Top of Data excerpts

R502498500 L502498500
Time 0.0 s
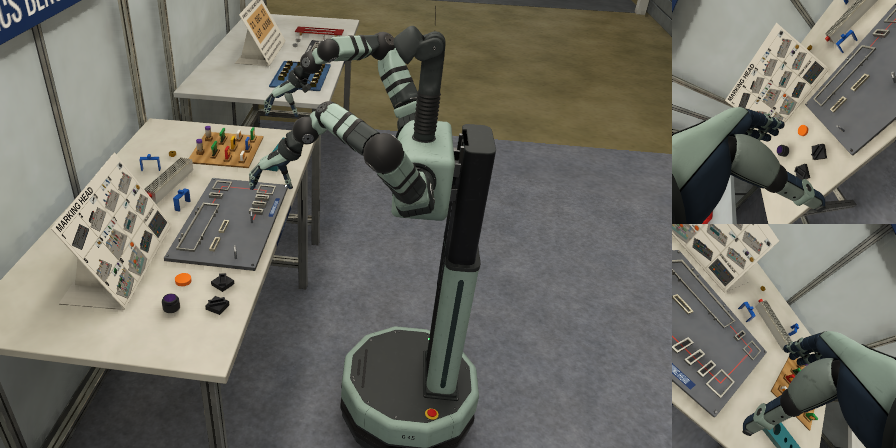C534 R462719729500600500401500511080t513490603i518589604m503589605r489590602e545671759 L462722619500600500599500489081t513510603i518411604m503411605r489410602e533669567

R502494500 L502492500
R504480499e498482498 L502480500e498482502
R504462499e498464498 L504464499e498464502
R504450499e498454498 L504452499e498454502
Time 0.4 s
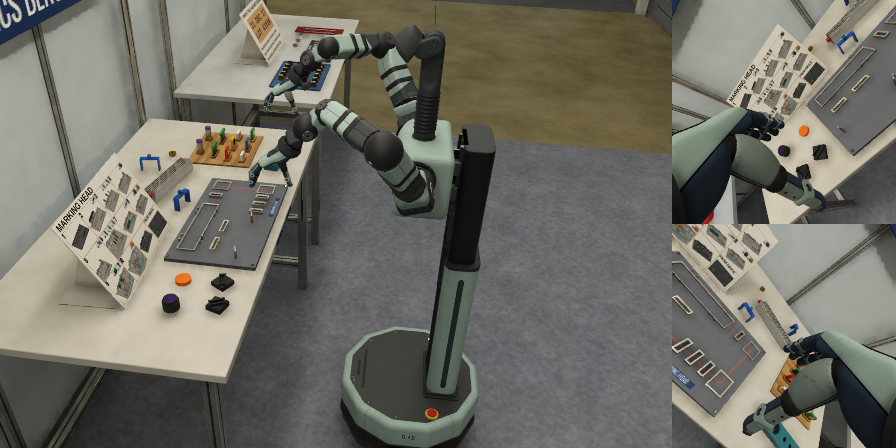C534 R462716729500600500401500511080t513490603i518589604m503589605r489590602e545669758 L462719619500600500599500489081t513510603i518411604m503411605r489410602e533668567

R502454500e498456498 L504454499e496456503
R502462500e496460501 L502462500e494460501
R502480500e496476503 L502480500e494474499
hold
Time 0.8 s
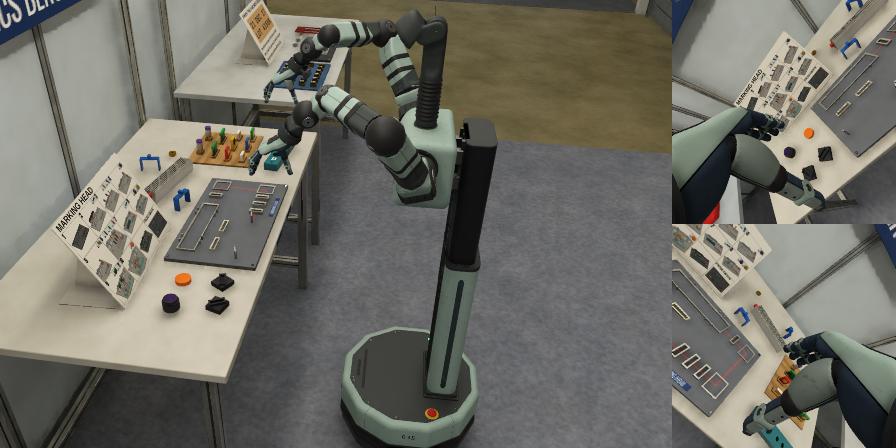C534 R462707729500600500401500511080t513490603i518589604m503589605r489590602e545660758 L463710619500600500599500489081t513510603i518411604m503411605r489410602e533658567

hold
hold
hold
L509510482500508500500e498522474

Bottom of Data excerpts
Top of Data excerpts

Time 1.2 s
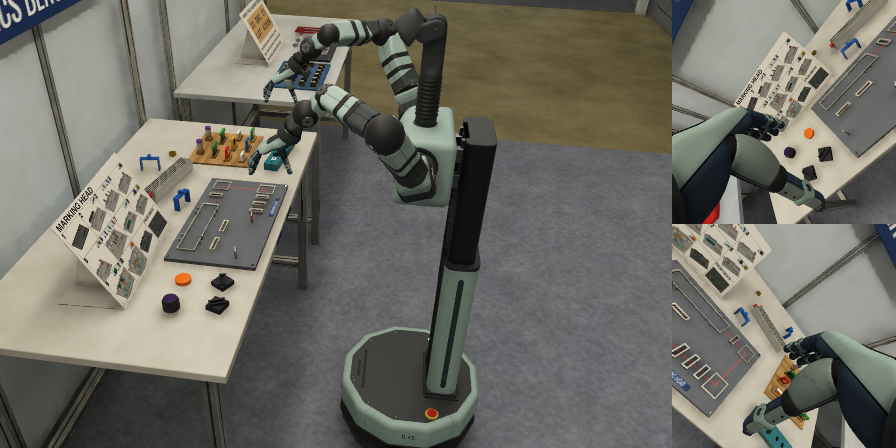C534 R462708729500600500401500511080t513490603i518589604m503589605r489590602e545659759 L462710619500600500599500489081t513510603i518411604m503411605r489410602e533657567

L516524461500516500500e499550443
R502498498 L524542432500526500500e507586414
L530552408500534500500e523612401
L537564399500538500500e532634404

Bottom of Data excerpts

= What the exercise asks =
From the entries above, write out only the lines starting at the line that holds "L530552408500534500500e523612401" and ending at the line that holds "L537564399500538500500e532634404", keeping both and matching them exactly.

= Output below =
L530552408500534500500e523612401
L537564399500538500500e532634404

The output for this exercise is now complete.